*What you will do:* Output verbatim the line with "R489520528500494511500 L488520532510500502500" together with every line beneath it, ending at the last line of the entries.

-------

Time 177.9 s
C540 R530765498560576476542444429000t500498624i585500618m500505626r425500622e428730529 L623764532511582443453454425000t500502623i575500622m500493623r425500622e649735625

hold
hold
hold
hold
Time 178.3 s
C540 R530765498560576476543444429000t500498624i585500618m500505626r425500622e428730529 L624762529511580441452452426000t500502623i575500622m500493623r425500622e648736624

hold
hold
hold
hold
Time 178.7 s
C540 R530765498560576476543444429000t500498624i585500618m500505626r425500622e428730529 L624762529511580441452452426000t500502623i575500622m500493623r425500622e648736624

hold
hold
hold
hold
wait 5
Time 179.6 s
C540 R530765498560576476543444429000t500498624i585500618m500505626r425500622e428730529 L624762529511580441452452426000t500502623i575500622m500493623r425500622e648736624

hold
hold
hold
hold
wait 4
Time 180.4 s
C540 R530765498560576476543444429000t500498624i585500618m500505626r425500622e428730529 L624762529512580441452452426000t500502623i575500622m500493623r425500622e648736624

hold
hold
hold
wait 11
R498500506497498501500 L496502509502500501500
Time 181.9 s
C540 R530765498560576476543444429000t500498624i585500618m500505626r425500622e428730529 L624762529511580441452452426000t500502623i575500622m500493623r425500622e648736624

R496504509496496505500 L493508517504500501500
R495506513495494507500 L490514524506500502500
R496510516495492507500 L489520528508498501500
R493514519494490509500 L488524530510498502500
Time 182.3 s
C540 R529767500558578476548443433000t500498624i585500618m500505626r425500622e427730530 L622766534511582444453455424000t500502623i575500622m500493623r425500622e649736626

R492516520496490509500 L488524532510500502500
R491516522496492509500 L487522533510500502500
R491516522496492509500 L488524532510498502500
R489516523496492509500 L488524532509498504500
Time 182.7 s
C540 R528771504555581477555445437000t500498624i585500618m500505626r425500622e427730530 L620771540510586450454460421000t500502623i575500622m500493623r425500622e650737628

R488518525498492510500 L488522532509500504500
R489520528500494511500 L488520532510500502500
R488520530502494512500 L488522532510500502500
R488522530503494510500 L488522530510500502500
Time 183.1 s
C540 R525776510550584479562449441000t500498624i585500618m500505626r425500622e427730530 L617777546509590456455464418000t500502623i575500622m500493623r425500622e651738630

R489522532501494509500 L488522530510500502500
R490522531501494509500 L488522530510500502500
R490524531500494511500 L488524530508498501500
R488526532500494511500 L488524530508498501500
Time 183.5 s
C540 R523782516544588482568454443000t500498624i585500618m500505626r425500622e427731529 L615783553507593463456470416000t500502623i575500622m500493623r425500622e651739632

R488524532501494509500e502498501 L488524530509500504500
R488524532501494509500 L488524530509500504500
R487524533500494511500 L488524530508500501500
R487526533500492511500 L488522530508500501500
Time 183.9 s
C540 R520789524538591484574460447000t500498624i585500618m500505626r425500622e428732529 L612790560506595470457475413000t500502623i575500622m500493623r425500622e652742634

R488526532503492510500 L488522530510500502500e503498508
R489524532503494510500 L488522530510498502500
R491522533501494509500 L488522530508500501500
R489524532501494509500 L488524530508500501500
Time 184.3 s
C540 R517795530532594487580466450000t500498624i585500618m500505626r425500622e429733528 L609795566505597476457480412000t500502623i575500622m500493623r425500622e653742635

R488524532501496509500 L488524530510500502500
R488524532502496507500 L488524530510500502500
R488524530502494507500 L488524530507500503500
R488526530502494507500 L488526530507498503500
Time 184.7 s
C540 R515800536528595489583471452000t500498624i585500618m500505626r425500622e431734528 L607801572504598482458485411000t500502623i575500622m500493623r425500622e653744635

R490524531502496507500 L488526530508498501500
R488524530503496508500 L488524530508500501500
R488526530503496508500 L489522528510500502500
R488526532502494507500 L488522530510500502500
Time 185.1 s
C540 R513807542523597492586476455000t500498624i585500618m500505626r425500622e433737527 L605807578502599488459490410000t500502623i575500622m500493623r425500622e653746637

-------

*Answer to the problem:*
R489520528500494511500 L488520532510500502500
R488520530502494512500 L488522532510500502500
R488522530503494510500 L488522530510500502500
Time 183.1 s
C540 R525776510550584479562449441000t500498624i585500618m500505626r425500622e427730530 L617777546509590456455464418000t500502623i575500622m500493623r425500622e651738630

R489522532501494509500 L488522530510500502500
R490522531501494509500 L488522530510500502500
R490524531500494511500 L488524530508498501500
R488526532500494511500 L488524530508498501500
Time 183.5 s
C540 R523782516544588482568454443000t500498624i585500618m500505626r425500622e427731529 L615783553507593463456470416000t500502623i575500622m500493623r425500622e651739632

R488524532501494509500e502498501 L488524530509500504500
R488524532501494509500 L488524530509500504500
R487524533500494511500 L488524530508500501500
R487526533500492511500 L488522530508500501500
Time 183.9 s
C540 R520789524538591484574460447000t500498624i585500618m500505626r425500622e428732529 L612790560506595470457475413000t500502623i575500622m500493623r425500622e652742634

R488526532503492510500 L488522530510500502500e503498508
R489524532503494510500 L488522530510498502500
R491522533501494509500 L488522530508500501500
R489524532501494509500 L488524530508500501500
Time 184.3 s
C540 R517795530532594487580466450000t500498624i585500618m500505626r425500622e429733528 L609795566505597476457480412000t500502623i575500622m500493623r425500622e653742635

R488524532501496509500 L488524530510500502500
R488524532502496507500 L488524530510500502500
R488524530502494507500 L488524530507500503500
R488526530502494507500 L488526530507498503500
Time 184.7 s
C540 R515800536528595489583471452000t500498624i585500618m500505626r425500622e431734528 L607801572504598482458485411000t500502623i575500622m500493623r425500622e653744635

R490524531502496507500 L488526530508498501500
R488524530503496508500 L488524530508500501500
R488526530503496508500 L489522528510500502500
R488526532502494507500 L488522530510500502500
Time 185.1 s
C540 R513807542523597492586476455000t500498624i585500618m500505626r425500622e433737527 L605807578502599488459490410000t500502623i575500622m500493623r425500622e653746637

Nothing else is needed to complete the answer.